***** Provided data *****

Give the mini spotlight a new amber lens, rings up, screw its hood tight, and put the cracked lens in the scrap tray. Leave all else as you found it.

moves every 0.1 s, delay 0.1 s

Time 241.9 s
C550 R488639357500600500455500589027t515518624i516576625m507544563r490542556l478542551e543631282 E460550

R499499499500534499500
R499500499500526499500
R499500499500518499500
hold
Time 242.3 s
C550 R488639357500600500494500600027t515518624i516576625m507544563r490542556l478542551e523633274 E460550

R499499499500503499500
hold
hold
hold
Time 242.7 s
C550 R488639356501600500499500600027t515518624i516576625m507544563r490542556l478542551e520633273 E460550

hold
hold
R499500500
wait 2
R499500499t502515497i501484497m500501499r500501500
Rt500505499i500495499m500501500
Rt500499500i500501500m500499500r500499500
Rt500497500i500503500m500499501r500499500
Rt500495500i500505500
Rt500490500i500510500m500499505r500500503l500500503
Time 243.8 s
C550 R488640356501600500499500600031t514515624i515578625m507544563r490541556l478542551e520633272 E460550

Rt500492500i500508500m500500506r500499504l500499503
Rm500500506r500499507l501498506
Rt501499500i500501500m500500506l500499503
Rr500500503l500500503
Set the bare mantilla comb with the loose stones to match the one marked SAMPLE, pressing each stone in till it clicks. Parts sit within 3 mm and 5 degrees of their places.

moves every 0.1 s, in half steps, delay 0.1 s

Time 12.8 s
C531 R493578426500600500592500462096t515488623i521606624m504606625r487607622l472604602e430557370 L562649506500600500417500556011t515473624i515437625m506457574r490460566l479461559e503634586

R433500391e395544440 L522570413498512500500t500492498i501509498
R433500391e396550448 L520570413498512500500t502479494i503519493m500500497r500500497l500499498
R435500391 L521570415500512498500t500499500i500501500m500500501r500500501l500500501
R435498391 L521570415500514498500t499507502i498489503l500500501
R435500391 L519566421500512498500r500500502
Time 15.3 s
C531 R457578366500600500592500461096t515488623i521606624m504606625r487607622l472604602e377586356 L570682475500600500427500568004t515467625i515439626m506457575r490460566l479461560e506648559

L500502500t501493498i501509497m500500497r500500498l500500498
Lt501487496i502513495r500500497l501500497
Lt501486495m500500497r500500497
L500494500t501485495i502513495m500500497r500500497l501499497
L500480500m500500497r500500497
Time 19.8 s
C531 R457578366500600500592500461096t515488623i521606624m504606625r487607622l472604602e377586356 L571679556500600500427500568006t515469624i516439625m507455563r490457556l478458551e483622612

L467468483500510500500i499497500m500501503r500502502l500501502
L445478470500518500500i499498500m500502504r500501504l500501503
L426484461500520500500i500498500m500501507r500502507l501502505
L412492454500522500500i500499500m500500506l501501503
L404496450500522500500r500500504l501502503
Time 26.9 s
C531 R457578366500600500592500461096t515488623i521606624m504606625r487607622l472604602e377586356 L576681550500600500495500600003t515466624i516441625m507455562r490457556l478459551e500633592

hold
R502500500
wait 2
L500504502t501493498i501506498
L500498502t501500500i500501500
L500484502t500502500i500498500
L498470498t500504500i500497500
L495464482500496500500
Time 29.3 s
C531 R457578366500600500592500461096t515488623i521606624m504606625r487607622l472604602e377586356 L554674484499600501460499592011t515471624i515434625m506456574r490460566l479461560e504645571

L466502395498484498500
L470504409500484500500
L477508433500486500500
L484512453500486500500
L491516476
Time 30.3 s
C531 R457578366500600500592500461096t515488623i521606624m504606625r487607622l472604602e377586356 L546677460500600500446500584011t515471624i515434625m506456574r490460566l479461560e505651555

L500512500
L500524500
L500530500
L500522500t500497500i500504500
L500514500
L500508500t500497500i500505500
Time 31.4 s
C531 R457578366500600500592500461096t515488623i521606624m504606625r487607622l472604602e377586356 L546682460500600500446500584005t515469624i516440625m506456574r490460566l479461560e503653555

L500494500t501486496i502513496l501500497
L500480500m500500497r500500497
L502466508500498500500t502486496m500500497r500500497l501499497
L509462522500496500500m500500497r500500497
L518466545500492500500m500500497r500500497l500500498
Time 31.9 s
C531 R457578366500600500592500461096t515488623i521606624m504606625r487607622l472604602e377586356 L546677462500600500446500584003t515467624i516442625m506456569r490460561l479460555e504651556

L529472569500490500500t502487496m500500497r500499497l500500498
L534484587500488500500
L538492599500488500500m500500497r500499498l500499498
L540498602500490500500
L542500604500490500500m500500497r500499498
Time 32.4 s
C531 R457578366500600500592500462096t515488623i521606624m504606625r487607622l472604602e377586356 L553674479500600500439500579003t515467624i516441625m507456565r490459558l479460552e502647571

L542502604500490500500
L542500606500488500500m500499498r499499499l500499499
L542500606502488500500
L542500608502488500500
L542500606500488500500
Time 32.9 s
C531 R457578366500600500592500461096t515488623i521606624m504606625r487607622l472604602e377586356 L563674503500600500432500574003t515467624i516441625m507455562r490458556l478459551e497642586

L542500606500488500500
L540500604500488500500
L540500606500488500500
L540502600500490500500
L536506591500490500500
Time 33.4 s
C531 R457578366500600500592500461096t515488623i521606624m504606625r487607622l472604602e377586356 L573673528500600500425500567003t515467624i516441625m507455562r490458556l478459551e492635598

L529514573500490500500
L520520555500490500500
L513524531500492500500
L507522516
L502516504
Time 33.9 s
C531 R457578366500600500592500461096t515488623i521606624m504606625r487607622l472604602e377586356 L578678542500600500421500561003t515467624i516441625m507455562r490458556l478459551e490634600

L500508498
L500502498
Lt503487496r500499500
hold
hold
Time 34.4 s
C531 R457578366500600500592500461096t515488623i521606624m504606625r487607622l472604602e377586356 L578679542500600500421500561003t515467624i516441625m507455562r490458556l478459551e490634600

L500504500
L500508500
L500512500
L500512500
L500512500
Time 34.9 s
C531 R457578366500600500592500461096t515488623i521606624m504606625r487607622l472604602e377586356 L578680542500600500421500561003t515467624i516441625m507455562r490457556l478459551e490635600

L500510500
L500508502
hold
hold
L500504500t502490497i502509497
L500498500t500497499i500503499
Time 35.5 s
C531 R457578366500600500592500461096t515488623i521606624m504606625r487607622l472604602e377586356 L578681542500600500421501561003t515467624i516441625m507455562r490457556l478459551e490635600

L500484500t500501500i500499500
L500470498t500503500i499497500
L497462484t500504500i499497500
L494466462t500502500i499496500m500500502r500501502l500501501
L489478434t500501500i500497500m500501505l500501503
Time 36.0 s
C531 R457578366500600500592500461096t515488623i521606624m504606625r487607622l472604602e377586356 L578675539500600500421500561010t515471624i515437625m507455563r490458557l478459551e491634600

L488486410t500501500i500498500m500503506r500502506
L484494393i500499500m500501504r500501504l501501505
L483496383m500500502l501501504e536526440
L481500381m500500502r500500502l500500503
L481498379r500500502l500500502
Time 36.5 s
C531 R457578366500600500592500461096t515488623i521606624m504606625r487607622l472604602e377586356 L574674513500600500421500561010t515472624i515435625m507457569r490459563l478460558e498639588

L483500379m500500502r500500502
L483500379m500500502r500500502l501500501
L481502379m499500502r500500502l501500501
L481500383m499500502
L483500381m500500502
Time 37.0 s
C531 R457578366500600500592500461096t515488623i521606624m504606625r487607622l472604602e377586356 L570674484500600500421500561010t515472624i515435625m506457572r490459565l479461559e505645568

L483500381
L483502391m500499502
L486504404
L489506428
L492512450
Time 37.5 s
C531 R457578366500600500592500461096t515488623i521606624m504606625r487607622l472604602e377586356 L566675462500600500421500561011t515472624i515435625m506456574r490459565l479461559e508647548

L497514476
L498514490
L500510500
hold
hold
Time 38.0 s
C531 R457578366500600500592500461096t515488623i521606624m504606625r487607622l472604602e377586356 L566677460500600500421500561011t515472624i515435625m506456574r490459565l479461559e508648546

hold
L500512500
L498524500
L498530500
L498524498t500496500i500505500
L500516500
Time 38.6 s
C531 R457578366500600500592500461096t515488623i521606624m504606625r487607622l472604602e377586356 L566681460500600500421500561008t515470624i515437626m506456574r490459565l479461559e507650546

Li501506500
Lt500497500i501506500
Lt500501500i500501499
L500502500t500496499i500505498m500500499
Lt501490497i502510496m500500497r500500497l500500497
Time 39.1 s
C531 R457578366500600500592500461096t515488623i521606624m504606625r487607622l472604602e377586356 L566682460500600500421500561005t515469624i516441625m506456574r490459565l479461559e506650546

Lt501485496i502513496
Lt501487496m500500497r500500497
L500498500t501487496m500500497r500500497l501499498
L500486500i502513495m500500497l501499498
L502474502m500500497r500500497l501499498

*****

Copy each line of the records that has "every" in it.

moves every 0.1 s, delay 0.1 s
moves every 0.1 s, in half steps, delay 0.1 s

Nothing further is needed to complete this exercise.